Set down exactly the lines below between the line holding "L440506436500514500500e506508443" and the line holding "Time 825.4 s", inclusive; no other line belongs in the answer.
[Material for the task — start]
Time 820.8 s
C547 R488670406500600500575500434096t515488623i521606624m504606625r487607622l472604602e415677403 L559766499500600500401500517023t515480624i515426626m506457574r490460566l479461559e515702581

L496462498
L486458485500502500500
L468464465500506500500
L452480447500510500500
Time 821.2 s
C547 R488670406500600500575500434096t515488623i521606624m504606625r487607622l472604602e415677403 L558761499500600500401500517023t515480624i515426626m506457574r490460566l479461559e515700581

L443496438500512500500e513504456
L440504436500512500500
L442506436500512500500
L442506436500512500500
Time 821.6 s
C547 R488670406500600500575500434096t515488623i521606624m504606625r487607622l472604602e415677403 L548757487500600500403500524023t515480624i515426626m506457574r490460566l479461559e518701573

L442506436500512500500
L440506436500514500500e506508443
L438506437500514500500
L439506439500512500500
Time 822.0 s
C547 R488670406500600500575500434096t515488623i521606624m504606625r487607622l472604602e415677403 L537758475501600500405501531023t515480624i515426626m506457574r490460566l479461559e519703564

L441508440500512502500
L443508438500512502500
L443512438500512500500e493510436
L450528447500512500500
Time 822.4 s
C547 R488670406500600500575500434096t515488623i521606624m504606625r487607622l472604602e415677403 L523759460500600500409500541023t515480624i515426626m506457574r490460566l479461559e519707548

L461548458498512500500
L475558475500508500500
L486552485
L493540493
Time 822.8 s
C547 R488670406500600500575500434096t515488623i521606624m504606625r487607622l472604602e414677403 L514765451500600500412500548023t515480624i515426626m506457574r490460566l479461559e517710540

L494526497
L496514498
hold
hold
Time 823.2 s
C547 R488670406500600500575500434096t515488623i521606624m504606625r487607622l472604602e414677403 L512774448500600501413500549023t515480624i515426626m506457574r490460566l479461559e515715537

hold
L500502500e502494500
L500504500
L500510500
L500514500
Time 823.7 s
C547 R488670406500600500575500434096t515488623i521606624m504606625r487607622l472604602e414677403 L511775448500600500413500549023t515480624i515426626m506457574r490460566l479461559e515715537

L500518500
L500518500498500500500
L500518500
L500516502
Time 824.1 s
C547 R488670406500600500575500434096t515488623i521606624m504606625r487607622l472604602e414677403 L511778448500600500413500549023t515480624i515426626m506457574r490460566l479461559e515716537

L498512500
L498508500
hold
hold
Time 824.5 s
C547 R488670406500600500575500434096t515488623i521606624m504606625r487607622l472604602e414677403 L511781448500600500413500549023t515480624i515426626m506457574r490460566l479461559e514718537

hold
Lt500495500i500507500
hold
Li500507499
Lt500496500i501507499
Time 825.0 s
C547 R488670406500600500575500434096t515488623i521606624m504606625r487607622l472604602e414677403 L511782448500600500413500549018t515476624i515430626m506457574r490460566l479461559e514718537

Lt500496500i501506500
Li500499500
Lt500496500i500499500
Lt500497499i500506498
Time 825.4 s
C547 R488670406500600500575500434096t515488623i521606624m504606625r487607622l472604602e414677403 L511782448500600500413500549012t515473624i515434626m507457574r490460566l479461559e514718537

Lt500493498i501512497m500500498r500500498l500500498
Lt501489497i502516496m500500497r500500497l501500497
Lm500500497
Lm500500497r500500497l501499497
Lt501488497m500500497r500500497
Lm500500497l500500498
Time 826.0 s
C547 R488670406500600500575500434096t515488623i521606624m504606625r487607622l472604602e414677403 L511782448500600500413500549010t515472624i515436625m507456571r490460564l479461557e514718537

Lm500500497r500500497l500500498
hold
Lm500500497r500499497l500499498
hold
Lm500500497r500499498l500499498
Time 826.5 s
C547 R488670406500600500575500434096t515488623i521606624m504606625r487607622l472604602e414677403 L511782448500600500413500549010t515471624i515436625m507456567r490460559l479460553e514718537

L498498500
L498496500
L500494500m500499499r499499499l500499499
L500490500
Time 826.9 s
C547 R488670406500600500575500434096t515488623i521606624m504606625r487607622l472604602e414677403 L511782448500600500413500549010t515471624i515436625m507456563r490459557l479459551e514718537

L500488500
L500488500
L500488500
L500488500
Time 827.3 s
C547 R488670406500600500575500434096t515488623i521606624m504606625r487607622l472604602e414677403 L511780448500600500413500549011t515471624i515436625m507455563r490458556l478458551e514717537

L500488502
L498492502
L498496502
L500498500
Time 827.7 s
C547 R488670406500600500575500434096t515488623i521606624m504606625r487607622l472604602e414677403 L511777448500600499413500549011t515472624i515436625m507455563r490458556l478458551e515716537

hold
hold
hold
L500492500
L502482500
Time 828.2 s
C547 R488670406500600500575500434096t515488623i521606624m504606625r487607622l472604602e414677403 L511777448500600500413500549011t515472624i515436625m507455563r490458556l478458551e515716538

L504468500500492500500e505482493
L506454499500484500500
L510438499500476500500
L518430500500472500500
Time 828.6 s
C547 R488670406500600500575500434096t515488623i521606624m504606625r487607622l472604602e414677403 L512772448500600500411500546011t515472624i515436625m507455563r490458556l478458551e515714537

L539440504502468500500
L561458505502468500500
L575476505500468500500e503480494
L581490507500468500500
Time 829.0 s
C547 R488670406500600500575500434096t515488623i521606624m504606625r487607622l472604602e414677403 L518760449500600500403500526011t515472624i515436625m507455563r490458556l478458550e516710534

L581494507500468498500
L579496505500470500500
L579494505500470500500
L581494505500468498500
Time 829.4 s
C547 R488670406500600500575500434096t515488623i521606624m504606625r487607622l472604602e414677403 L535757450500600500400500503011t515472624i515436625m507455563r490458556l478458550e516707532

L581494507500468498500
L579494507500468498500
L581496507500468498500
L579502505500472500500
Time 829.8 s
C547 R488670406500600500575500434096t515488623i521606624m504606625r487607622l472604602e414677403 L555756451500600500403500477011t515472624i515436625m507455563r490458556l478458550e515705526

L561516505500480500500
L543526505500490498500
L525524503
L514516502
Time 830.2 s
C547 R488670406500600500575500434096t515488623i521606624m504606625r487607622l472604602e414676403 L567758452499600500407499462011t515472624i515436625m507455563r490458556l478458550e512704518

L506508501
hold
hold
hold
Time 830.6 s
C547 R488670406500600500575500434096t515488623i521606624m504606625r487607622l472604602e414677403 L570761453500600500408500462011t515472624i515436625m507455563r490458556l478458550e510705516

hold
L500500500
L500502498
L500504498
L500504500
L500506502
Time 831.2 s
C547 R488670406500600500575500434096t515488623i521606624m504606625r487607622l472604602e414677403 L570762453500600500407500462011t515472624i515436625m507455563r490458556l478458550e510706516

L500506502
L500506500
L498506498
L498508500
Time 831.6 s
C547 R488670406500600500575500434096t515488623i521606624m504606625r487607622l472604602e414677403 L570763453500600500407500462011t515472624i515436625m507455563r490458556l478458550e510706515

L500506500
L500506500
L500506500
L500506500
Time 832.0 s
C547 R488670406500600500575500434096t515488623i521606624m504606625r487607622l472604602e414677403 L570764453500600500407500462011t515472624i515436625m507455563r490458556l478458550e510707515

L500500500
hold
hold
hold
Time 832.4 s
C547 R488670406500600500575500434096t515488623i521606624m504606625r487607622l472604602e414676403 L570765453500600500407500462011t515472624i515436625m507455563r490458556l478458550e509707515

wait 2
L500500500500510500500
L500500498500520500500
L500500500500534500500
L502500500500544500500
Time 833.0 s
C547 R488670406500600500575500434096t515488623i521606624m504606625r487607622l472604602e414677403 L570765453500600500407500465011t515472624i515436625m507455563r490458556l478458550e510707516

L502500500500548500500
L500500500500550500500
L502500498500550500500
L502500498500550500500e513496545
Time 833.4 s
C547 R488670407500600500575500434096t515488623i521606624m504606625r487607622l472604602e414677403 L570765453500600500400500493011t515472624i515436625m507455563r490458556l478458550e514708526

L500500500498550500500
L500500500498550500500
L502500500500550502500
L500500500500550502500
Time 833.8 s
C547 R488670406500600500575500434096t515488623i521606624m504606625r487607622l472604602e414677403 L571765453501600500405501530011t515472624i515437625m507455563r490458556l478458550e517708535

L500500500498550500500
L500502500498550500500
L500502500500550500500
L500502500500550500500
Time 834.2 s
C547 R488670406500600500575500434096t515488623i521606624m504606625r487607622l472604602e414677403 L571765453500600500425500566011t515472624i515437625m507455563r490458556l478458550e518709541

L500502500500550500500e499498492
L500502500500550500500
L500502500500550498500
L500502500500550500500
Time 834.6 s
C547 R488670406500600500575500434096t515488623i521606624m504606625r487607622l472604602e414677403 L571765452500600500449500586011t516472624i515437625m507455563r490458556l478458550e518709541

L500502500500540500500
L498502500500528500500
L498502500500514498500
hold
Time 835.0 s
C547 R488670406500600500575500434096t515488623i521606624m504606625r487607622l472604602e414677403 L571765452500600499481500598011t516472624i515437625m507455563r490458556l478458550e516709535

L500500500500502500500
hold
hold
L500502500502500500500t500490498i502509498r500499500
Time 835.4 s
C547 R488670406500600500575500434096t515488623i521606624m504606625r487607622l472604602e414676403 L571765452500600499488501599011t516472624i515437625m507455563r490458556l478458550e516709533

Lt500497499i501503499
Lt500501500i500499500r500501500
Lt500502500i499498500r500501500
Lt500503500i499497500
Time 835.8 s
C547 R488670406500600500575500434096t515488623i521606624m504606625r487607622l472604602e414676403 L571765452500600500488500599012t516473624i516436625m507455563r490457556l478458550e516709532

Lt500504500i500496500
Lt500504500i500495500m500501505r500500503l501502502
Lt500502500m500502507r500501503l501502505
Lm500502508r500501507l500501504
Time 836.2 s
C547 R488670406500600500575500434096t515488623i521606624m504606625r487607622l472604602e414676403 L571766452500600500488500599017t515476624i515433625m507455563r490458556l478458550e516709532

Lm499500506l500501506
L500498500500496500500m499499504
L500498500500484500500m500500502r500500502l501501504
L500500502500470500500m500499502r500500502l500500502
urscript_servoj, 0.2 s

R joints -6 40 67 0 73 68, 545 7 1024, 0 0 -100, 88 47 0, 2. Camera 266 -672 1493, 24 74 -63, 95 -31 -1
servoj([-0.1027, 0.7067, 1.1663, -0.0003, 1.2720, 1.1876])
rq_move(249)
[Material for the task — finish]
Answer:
L440506436500514500500e506508443
L438506437500514500500
L439506439500512500500
Time 822.0 s
C547 R488670406500600500575500434096t515488623i521606624m504606625r487607622l472604602e415677403 L537758475501600500405501531023t515480624i515426626m506457574r490460566l479461559e519703564

L441508440500512502500
L443508438500512502500
L443512438500512500500e493510436
L450528447500512500500
Time 822.4 s
C547 R488670406500600500575500434096t515488623i521606624m504606625r487607622l472604602e415677403 L523759460500600500409500541023t515480624i515426626m506457574r490460566l479461559e519707548

L461548458498512500500
L475558475500508500500
L486552485
L493540493
Time 822.8 s
C547 R488670406500600500575500434096t515488623i521606624m504606625r487607622l472604602e414677403 L514765451500600500412500548023t515480624i515426626m506457574r490460566l479461559e517710540

L494526497
L496514498
hold
hold
Time 823.2 s
C547 R488670406500600500575500434096t515488623i521606624m504606625r487607622l472604602e414677403 L512774448500600501413500549023t515480624i515426626m506457574r490460566l479461559e515715537

hold
L500502500e502494500
L500504500
L500510500
L500514500
Time 823.7 s
C547 R488670406500600500575500434096t515488623i521606624m504606625r487607622l472604602e414677403 L511775448500600500413500549023t515480624i515426626m506457574r490460566l479461559e515715537

L500518500
L500518500498500500500
L500518500
L500516502
Time 824.1 s
C547 R488670406500600500575500434096t515488623i521606624m504606625r487607622l472604602e414677403 L511778448500600500413500549023t515480624i515426626m506457574r490460566l479461559e515716537

L498512500
L498508500
hold
hold
Time 824.5 s
C547 R488670406500600500575500434096t515488623i521606624m504606625r487607622l472604602e414677403 L511781448500600500413500549023t515480624i515426626m506457574r490460566l479461559e514718537

hold
Lt500495500i500507500
hold
Li500507499
Lt500496500i501507499
Time 825.0 s
C547 R488670406500600500575500434096t515488623i521606624m504606625r487607622l472604602e414677403 L511782448500600500413500549018t515476624i515430626m506457574r490460566l479461559e514718537

Lt500496500i501506500
Li500499500
Lt500496500i500499500
Lt500497499i500506498
Time 825.4 s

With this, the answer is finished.